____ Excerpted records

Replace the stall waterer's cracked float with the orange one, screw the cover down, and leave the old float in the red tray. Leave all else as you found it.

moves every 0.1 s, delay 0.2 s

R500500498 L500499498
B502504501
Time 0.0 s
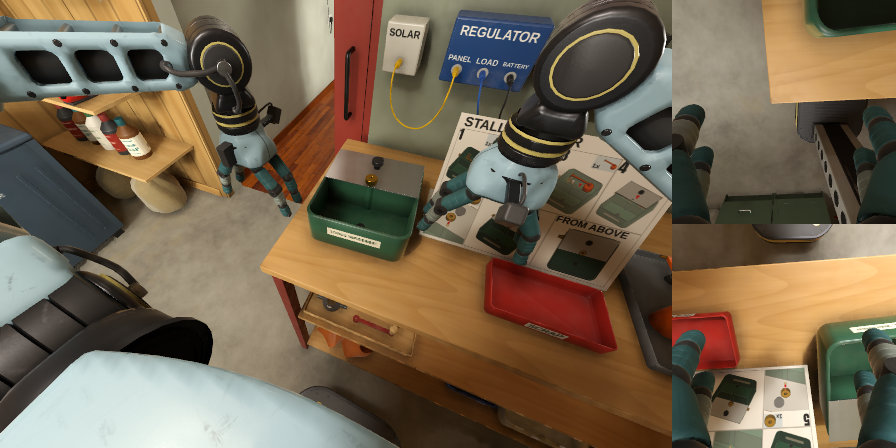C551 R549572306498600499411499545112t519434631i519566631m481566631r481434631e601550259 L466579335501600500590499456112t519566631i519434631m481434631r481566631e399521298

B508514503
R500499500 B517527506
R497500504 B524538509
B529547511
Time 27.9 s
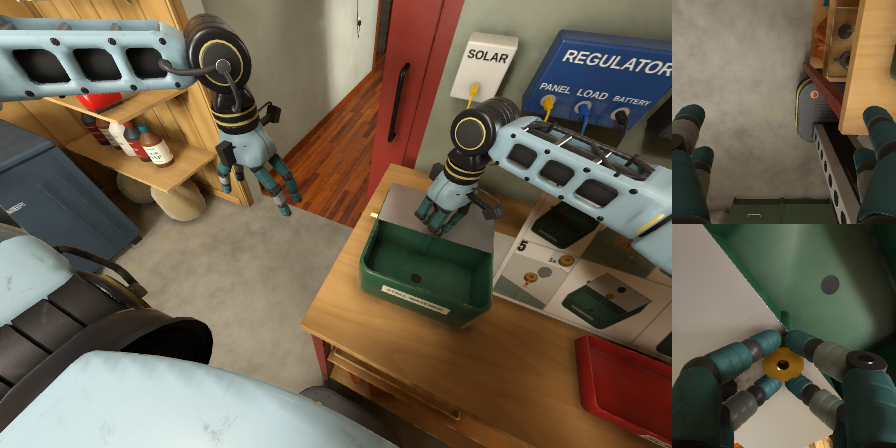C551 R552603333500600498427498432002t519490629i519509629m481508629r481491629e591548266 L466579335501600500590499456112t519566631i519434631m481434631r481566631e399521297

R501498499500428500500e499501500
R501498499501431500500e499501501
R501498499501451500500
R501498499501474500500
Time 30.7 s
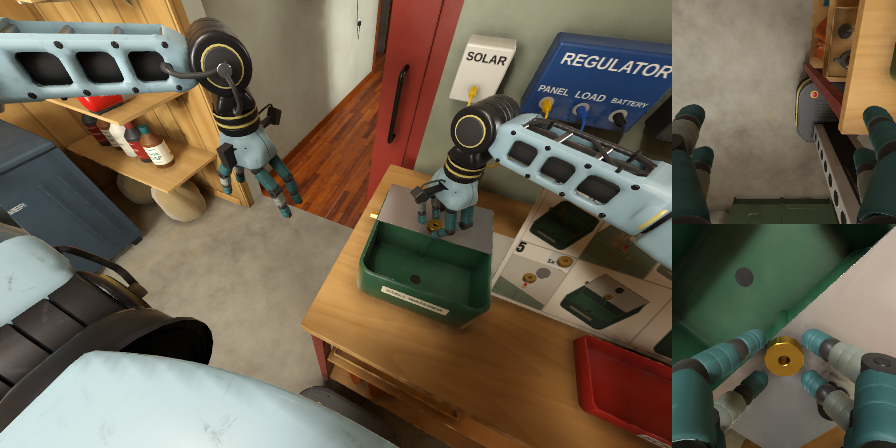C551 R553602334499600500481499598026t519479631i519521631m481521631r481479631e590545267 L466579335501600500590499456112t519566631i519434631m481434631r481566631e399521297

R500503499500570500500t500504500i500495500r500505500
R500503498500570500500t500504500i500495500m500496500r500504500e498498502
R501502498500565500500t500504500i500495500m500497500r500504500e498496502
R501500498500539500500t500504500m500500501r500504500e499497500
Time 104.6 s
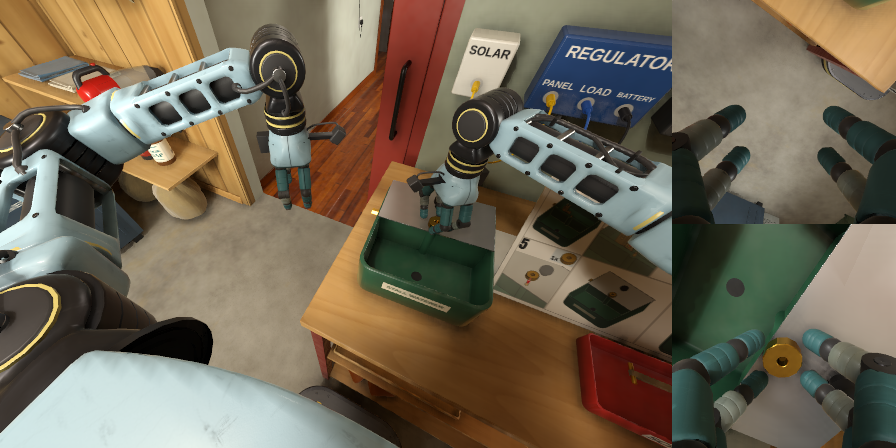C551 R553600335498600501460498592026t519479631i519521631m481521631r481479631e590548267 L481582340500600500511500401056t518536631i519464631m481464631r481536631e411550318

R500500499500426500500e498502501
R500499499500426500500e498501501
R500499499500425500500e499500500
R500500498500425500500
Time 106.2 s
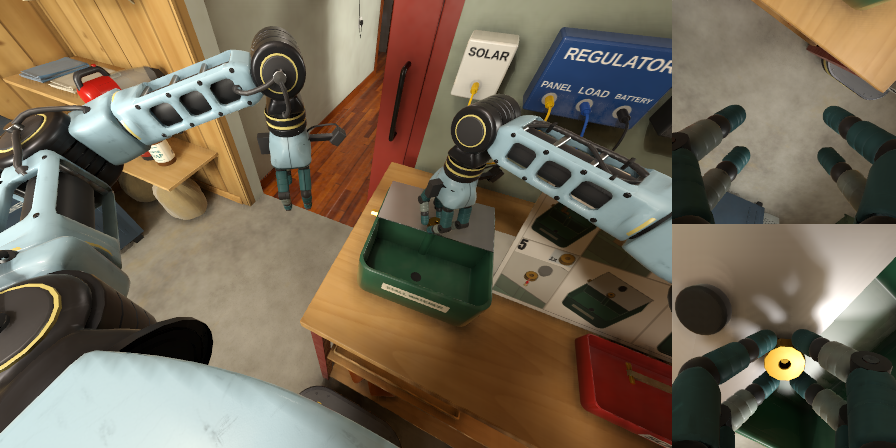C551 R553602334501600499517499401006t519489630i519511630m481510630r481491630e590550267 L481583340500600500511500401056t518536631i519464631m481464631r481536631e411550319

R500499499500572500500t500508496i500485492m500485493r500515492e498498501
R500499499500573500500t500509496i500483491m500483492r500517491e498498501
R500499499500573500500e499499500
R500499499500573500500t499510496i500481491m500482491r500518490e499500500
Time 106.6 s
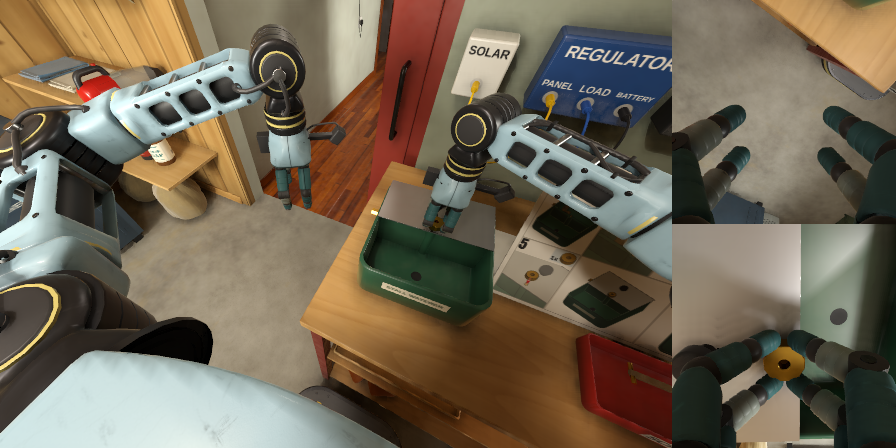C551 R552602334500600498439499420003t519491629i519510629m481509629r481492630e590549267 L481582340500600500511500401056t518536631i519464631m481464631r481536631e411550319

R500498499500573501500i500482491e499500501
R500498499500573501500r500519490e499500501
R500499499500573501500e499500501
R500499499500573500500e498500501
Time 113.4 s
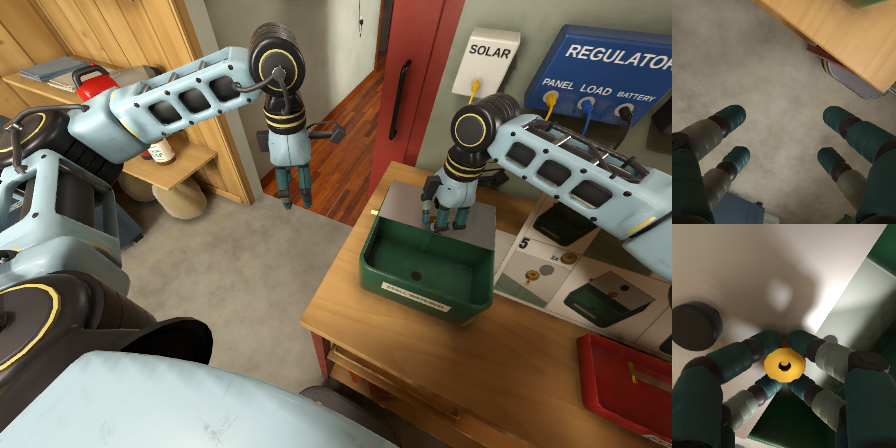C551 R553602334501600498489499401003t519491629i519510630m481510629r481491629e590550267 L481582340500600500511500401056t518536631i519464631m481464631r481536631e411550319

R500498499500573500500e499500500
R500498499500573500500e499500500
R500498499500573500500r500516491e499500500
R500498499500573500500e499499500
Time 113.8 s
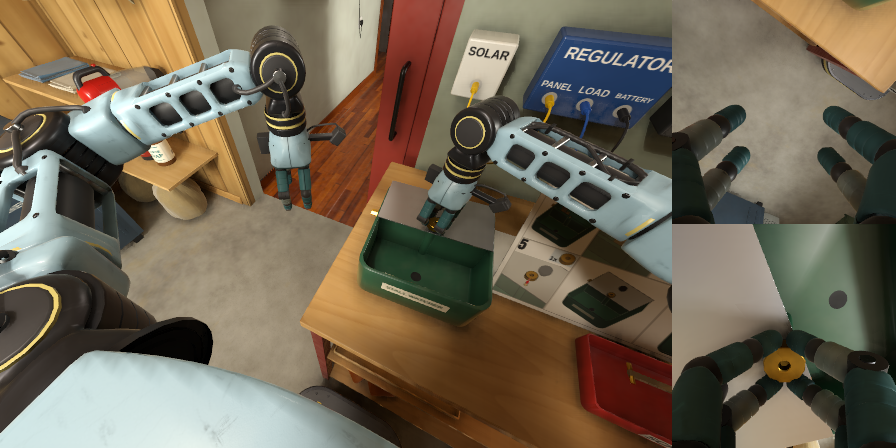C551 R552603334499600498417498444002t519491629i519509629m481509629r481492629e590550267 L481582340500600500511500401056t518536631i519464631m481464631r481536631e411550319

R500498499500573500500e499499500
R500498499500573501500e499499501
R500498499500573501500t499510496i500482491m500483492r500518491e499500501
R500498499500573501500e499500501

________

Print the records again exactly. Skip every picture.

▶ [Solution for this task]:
Replace the stall waterer's cracked float with the orange one, screw the cover down, and leave the old float in the red tray. Leave all else as you found it.

moves every 0.1 s, delay 0.2 s

R500500498 L500499498
B502504501
Time 0.0 s
C551 R549572306498600499411499545112t519434631i519566631m481566631r481434631e601550259 L466579335501600500590499456112t519566631i519434631m481434631r481566631e399521298

B508514503
R500499500 B517527506
R497500504 B524538509
B529547511
Time 27.9 s
C551 R552603333500600498427498432002t519490629i519509629m481508629r481491629e591548266 L466579335501600500590499456112t519566631i519434631m481434631r481566631e399521297

R501498499500428500500e499501500
R501498499501431500500e499501501
R501498499501451500500
R501498499501474500500
Time 30.7 s
C551 R553602334499600500481499598026t519479631i519521631m481521631r481479631e590545267 L466579335501600500590499456112t519566631i519434631m481434631r481566631e399521297

R500503499500570500500t500504500i500495500r500505500
R500503498500570500500t500504500i500495500m500496500r500504500e498498502
R501502498500565500500t500504500i500495500m500497500r500504500e498496502
R501500498500539500500t500504500m500500501r500504500e499497500
Time 104.6 s
C551 R553600335498600501460498592026t519479631i519521631m481521631r481479631e590548267 L481582340500600500511500401056t518536631i519464631m481464631r481536631e411550318

R500500499500426500500e498502501
R500499499500426500500e498501501
R500499499500425500500e499500500
R500500498500425500500
Time 106.2 s
C551 R553602334501600499517499401006t519489630i519511630m481510630r481491630e590550267 L481583340500600500511500401056t518536631i519464631m481464631r481536631e411550319

R500499499500572500500t500508496i500485492m500485493r500515492e498498501
R500499499500573500500t500509496i500483491m500483492r500517491e498498501
R500499499500573500500e499499500
R500499499500573500500t499510496i500481491m500482491r500518490e499500500
Time 106.6 s
C551 R552602334500600498439499420003t519491629i519510629m481509629r481492630e590549267 L481582340500600500511500401056t518536631i519464631m481464631r481536631e411550319

R500498499500573501500i500482491e499500501
R500498499500573501500r500519490e499500501
R500499499500573501500e499500501
R500499499500573500500e498500501
Time 113.4 s
C551 R553602334501600498489499401003t519491629i519510630m481510629r481491629e590550267 L481582340500600500511500401056t518536631i519464631m481464631r481536631e411550319

R500498499500573500500e499500500
R500498499500573500500e499500500
R500498499500573500500r500516491e499500500
R500498499500573500500e499499500
Time 113.8 s
C551 R552603334499600498417498444002t519491629i519509629m481509629r481492629e590550267 L481582340500600500511500401056t518536631i519464631m481464631r481536631e411550319

R500498499500573500500e499499500
R500498499500573501500e499499501
R500498499500573501500t499510496i500482491m500483492r500518491e499500501
R500498499500573501500e499500501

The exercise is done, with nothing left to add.